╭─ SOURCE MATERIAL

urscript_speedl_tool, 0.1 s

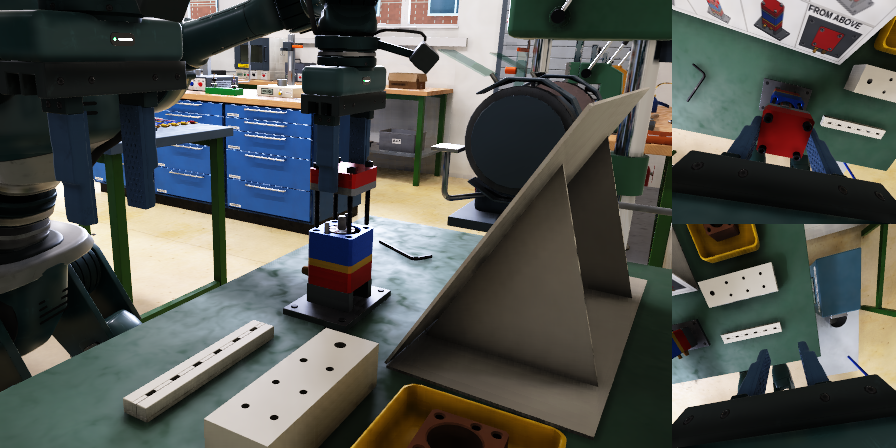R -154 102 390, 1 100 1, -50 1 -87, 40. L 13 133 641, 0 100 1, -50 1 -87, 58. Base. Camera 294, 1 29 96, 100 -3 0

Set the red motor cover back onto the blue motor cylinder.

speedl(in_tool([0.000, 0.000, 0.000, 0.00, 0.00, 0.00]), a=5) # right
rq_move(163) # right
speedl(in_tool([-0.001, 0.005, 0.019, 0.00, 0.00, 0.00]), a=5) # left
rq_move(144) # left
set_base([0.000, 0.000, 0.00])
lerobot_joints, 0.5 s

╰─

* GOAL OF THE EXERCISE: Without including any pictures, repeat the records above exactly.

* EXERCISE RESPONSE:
urscript_speedl_tool, 0.1 s

R -154 102 390, 1 100 1, -50 1 -87, 40. L 13 133 641, 0 100 1, -50 1 -87, 58. Base. Camera 294, 1 29 96, 100 -3 0

Set the red motor cover back onto the blue motor cylinder.

speedl(in_tool([0.000, 0.000, 0.000, 0.00, 0.00, 0.00]), a=5) # right
rq_move(163) # right
speedl(in_tool([-0.001, 0.005, 0.019, 0.00, 0.00, 0.00]), a=5) # left
rq_move(144) # left
set_base([0.000, 0.000, 0.00])
lerobot_joints, 0.5 s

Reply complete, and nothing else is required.